Comienza el juicio por el asesinato de Laura Luelmo

Casi tres años después, un jurado popular juzga a Bernardo Montoya, acusado de violar y matar a la profesora de 26 años

El juicio contra Bernardo Montoya, acusado del asesinato de Laura Luelmo, comenzó, el pasado 15 de noviembre, en la Audiencia Provincial de Huelva.

La familia de la víctima ha pedido que el juicio se celebre a puerta cerrada para evitar que los medios asistan. Aseguran que la prensa había tratado el caso de tal manera que les había causado una “grave perturbación”, haciéndoles revivir el caso “sin descanso”. Esta solicitud ha creado un debate sobre si se debe proteger a la víctima o informar del caso, al ser este de interés público.

Finalmente, se ha decidido que el juicio se lleve a cabo sin acceso para los medios de comunicación, lo que puede sentar un precedente para futuros procesos judiciales.

Laura Luelmo era una profesora zamorana, de 26 años, que fue asesinada en El Campillo (Huelva). La Guardia Civil tiene pruebas de que el asesino confeso, el exrecluso Bernardo Montoya, de 50 años, mató y violó a la joven, el 12 de diciembre de 2018, tras haberla forzado a entrar en su domicilio. Sin embargo, la autopsia establece que la fecha del asesinato se encuentra entre el 14 y el 15 de diciembre. 

El 12 de diciembre, Luelmo mandó su último mensaje a su novio, en el que le informaba que no sabía si saldría a caminar. Ese mismo día, sospecha la Policía, Bernardo Montoya asesina a la joven entre las 17:22 y las 18:10 h. Al día siguiente, Luelmo no asistió al Instituto Vázquez Díaz, donde impartía sus clases. Al medido día su padre presentó una denuncia ante las autoridades en la que informa de su desaparición. 

A media mañana del 13 de diciembre, la Guardia Civil acudió al domicilio de Laura Luelmo, tras la insistencia de una profesora compañera de ella, que le había alquilado la vivienda. A esas horas, el coronel encargado de dirigir la operación asegura no haber estado al tanto de la denuncia por desaparición. Tras salir del piso, los agentes se encuentran a Bernardo Montoya -vecino de enfrente de Luelmo- quien, al preguntarle por la desaparecida, niega haberla visto nunca. 

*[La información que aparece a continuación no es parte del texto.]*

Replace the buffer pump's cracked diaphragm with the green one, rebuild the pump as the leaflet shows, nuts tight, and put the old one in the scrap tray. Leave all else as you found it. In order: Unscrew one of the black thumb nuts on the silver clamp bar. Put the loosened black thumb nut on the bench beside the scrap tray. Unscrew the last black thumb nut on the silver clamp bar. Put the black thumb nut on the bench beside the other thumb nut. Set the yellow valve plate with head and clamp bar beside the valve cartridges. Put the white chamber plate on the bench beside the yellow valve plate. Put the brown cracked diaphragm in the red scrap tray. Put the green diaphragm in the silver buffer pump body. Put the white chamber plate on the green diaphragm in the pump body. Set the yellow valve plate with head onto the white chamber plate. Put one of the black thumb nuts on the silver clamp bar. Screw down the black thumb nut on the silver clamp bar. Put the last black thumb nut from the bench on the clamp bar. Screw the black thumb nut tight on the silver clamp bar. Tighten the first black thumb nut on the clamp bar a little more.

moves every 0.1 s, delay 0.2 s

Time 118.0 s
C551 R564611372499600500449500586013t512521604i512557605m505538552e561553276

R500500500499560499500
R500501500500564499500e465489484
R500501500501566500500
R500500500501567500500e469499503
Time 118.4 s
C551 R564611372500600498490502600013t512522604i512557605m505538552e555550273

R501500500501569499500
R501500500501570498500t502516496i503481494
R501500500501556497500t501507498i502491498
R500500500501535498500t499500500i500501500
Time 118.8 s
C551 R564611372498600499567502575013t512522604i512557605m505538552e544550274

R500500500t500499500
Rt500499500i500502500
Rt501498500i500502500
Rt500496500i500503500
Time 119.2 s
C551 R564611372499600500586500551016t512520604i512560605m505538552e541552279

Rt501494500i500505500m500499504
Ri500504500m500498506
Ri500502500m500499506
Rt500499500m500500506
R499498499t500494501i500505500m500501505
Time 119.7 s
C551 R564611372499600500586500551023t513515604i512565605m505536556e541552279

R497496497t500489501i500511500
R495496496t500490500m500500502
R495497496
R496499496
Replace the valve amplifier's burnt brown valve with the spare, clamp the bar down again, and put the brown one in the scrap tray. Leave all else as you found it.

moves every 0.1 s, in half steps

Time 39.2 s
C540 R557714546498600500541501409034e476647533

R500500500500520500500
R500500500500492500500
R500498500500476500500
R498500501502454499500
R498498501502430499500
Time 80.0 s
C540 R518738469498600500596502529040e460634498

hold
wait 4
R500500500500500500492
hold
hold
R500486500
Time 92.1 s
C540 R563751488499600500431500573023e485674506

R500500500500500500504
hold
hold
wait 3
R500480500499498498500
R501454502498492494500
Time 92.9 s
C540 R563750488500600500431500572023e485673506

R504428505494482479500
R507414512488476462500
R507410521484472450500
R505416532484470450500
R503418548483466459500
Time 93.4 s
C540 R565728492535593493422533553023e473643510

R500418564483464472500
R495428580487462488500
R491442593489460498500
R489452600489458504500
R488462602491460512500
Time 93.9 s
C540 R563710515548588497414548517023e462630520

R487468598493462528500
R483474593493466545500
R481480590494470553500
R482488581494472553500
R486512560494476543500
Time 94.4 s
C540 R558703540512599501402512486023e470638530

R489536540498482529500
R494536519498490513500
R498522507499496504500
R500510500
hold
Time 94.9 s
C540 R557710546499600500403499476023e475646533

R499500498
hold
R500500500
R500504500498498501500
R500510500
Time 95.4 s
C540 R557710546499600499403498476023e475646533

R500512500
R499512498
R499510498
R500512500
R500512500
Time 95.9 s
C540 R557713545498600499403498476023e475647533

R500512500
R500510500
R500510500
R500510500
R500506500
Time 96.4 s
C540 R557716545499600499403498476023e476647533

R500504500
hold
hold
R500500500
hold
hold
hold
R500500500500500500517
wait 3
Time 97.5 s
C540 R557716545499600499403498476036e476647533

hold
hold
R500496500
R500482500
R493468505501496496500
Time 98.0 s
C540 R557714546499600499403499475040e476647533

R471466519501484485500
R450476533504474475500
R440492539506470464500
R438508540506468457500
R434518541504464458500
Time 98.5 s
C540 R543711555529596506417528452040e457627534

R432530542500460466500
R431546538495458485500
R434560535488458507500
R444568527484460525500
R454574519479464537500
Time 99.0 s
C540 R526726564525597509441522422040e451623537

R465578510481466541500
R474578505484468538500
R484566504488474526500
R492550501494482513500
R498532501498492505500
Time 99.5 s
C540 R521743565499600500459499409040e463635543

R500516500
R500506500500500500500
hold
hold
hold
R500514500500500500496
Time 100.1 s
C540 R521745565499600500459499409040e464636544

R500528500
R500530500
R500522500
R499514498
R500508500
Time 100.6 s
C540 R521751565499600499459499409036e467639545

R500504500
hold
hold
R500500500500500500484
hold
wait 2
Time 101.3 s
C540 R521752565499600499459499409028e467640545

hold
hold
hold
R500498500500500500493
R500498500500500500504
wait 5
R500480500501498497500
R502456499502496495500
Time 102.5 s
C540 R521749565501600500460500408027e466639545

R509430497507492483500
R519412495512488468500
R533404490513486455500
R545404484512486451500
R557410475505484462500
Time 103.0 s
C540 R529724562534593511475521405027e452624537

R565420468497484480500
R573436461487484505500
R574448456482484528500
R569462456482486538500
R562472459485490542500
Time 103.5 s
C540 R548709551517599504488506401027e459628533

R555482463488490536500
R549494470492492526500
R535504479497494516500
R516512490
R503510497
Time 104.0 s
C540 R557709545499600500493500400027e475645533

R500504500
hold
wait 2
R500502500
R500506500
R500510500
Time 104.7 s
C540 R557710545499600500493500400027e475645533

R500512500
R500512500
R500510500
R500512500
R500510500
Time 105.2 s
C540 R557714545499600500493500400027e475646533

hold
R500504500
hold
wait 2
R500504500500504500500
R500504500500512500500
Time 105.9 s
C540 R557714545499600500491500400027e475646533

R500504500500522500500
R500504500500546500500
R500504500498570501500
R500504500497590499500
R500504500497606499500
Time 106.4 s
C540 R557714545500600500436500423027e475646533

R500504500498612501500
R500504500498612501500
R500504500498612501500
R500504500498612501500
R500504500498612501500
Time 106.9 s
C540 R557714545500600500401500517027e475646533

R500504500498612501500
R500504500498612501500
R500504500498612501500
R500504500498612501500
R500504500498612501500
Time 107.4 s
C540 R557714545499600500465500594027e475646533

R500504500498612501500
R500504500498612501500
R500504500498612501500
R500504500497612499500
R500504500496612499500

Los agentes, tras tomarle los datos, los mandan a la central, donde descubren la lista de antecedentes penales del vecino, que había pasado 22 años en la cárcel, acusado de robo con violencia. Tras este descubrimiento Montoya se convirtió en el principal sospechoso.

El 17 de diciembre, un voluntario de Cruz Roja encontró el cádaver de Laura Luelmo. La víctima presentaba signos de violencia, a simple vista, causados por agresiones. Desde Madrid, se enviaron equipos para analizar el cadáver y tomar muestras del lugar de los hechos. Al día siguiente, el sospechoso intentó huir, pero las autoridades lograron detenerlo.

Fue el 19 de diciembre cuando Montoya confesó haber cometido el crimen, tras horas de interrogatorio. El presunto asesino dio una versión que no coincidía con las pruebas recogidas y estudiadas por la Guardia Civil, y omitió la agresión sexual, lo que, de demostrarse, conllevaría la prisión permanente revisable.